If a column does not exist, its values are imputed to be the default values.

You can also create Subjects from an existing Subject:

Pumas.SubjectMethod
Subject(subject::Subject; id::AbstractString, events)

Construct a Subject from an existing subject while replacing information according to the keyword arguments. The possible keyword arguments are

  • id, sets the subject identifier to the string id. Defaults to the identifier already in subject.
  • events, sets the subject events to the input DosageRegimen. Defaults to the events already present in subject.
  • covariates and covariates_times, used as input to add covariate information

Examples:

julia> s1 = Subject(; id = "AKJ491", events = DosageRegimen(1.0; time = 1.0))
Subject
  ID: AKJ491
  Events: 1

julia> Subject(s1; id = "AKJ492")
Subject
  ID: AKJ492
  Events: 1

The simulated output of a PumasModel as a result of simobs is Pumas.SimulatedObservations. Passing this simobs output into a vectorized Subject will result in a Population (an alias for a vector of Subjects) that is equivalent to the output of read_pumas. This is a convenient feature that allows one to simulate data and turn it back into a Population that can then be passed into a fit function:

Pumas.SubjectMethod

Subject

Constructor

Subject(simsubject::SimulatedObservations)

Roundtrip the result of simobs, i.e. SimulatedObservations to a Subject/Population

Example:

sims = simobs(model, pop, params)

To convert sims to a Population, broadcast as below

Subject.(sims)

Understanding the Subject

The Subject is a central concept when it comes to simulation and fitting in Pumas. To do either of the two we need a model and data. The model is built using the PumasModel or PumasEMModel but carries no information about events, covariate values, or observed values. These all come from the Subject. In Pumas material you will also see Population mentioned and that is nothing but a collection of Subjects. Specifically, the collection type is a Vector such that if sub1, sub2, and sub3 are Subjects then [sub1, sub2, sub3] is a Population.

As mentioned, a model alone does not carry all the information needed to perform a simulation. In theory, we could divide the information into two categories:

  1. Observations
  2. Covariates

Both sets of information is always associated with a specific time point that refers to when the information was collected. In the case of dosing information the information is typically not collected but taken from protocol even if we would ideally always want to know the actual dosing time rather than the protocol time in a fitting context.

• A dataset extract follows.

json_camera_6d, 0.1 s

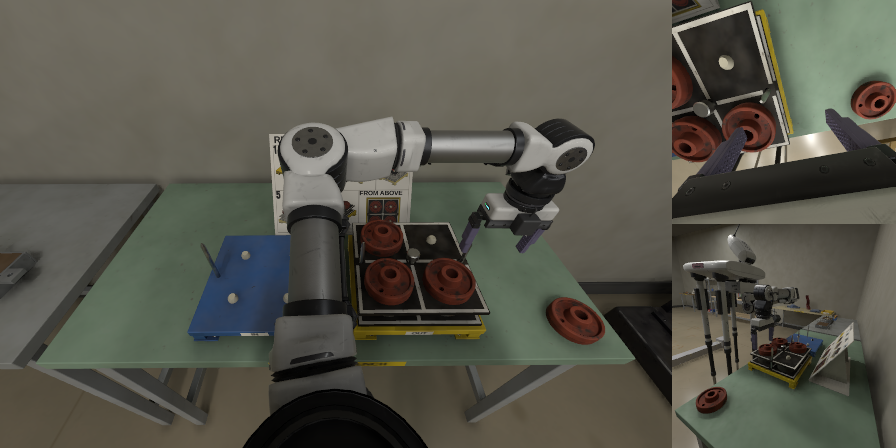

Covariates can further be divided into to categories: events and actual covariates. Events are typically dosing records including information such as additional doses, whether to treat the dose as if it has been given from an infinite past (steady-state dosing), and so on. Actual covariates would be information about the subject that does not directly affect events and that are not observations of derived variables in the statistical model. This could be demographics, formulation information that does not fit the dosing regimen, occasion indices, and so on. In Pumas, these two sets of covariate information fall into the two sub-categories events and covariates.

Observations

The data used for fitting model parameters and the data that will be simulated in simobs is specified in what we call observations

  Subject(id = "1", time = [...], observations = [...])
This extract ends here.